Erdoğan: Yıkıma son vermek için İsrail durdurulmalıdır

Türkiye Cumhurbaşkanı Recep Tayyip Erdoğan, Gazze'de 16 binden fazla masum çocuğun altında can verdiği yıkıntıların, esasen meşruiyetini kaybeden uluslararası sistemin enkazı olduğunu belirtirken, “İsrail Gazze'de durdurulmalı ve ateşkese zorlanmalıdır. İsrail'in üzerindeki baskının artırılması gerekiyor.” dedi.
Recep Tayyip Erdoğan, Astana’da Şanghay İşbirliği Örgütü Genişletilmiş Oturumu'nda konuştu.

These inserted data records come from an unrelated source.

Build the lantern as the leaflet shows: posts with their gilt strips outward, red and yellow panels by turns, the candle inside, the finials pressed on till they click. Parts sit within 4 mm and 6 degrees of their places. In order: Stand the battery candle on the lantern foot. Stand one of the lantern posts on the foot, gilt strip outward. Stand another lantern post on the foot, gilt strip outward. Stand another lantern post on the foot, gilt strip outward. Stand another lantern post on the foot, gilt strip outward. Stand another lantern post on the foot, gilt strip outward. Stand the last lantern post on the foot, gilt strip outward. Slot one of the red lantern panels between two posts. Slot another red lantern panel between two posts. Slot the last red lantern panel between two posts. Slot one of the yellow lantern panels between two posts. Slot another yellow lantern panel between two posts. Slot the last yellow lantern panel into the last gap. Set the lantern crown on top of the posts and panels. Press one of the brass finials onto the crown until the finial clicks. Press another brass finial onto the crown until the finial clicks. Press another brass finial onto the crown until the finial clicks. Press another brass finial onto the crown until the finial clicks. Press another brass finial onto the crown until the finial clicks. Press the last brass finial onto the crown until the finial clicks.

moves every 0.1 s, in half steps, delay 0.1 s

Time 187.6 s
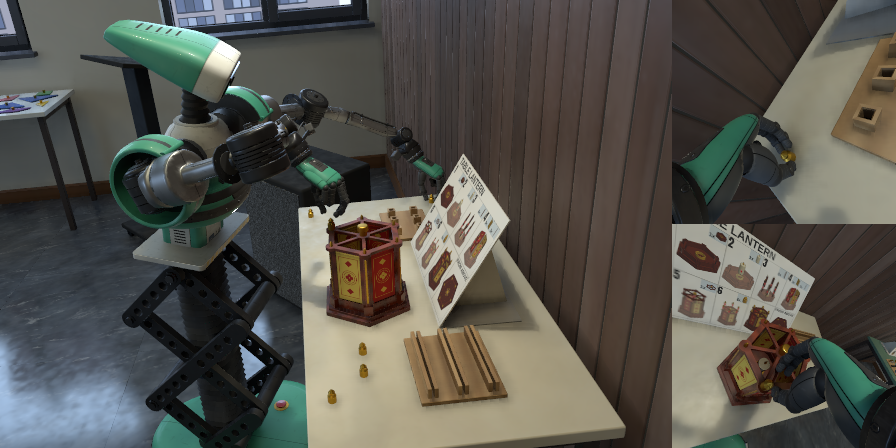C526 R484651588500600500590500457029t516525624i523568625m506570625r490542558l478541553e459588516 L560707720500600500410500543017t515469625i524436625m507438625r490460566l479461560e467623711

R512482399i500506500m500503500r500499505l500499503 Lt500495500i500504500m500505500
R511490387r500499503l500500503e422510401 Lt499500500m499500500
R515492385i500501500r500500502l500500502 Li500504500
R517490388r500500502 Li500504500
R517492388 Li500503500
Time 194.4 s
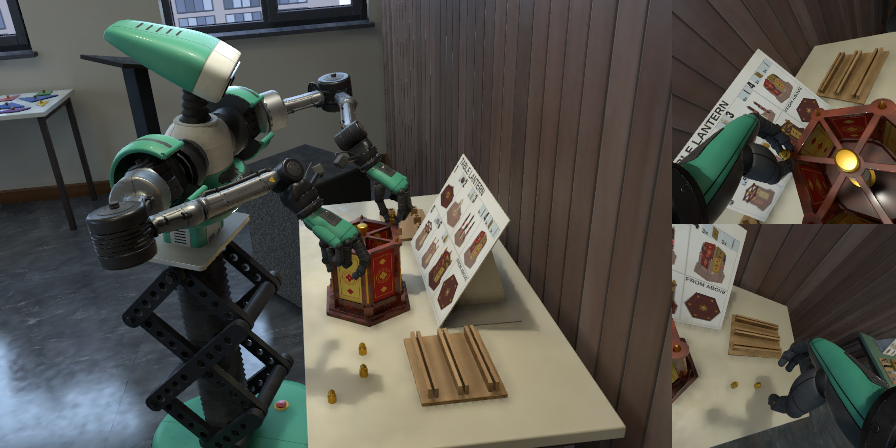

Zirve için belirlenen "Sürdürülebilir Barış ve Kalkınma Arayışı'nda Çok Taraflı Diyalogun Güçlendirilmesi" temasının son derece isabetli olduğunu savunan Erdoğan, “Kural temelli uluslararası sistemin sütunlarının sarsılmakta olduğu bir dönemden geçiyoruz. Terörizm, İslam ve yabancı düşmanlığı, düzensiz göç, iklim değişikliği, enerji ve gıda güvenliği ile tedarik zincirlerindeki aksamalar gibi meydan okumalar, yaşanan jeopolitik sarsıntıların şiddetini artırıyor. Bunun en son ve acı örneği hepimizin gözleri önünde Gazze başta olmak üzere işgal edilmiş Filistin topraklarında sergilenmektedir.” açıklamasını yaptı.
Gazze'de ayrım gözetmeksizin gerçekleştirilen saldırılar sonucu yaklaşık 40 bin kişinin hayatını kaybettiğini bildiren Erdoğan, “Yaklaşık 90 bin Filistinli yaralandı. 16 binden fazla masum çocuğun altında can verdikleri yıkıntılar, esasen meşruiyetini kaybeden uluslararası sistemin enkazıdır.” ifadesini kullandı.
“Bu yıkıma son vermek için İsrail'in durdurulması ve kalıcı ateşkesi kabul etmeye zorlanması lazım.” diyen Erdoğan, “Bunun için de İsrail yönetimi üzerindeki baskının artırılarak sürdürülmesi gerekiyor. Elbette uluslararası düzenin karşı karşıya kaldığı tüm bu krizler karşısında karamsarlığa kapılmadan tüm samimiyet ve gayretiyle küresel adalet için seslerini yükselten ilkeli ülkeler de var.” değerlendirmesinde bulundu.
Türkiye’nin amacının insanı ve insani değerleri merkeze alan girişimci diplomasi anlayışıyla bölgemizde ve ötesinde bir barış kuşağı tesis etmek olduğunu dile getiren Erdoğan, sözlerin, şu şekilde sürdürdü:
“Dünya bu çalkantıları yaşarken, aynı zamanda bir terör tehlikesiyle de karşı karşıyadır. On binlerce vatandaşını terör örgütlerine kurban vermiş Türkiye, terörün kanlı yüzünü çok iyi bilen, tanıyan bir ülkedir. PKK, PYD, YPG, FETÖ ve DAİŞ dahil terörizmin farklı biçim ve tezahürleriyle 40 yıldır mücadele ediyoruz ve etmeye de devam edeceğiz.
Uzun yıllara dayanan terörle mücadele tecrübemiz, uluslararası iş birliğinin bu tehditle başa çıkmak için elzem olduğunu gösteriyor. Bu kapsamda, Şanghay İşbirliği Teşkilatı ile diyaloğumuzu daha da güçlendirmeye hazırız. Bölgesel çatışmalar, siyasi istikrarsızlıklar ve yoksulluk, tarafından tetiklenen uluslararası göç hareketleri de temel kırılganlıklardan biri haline geldi.”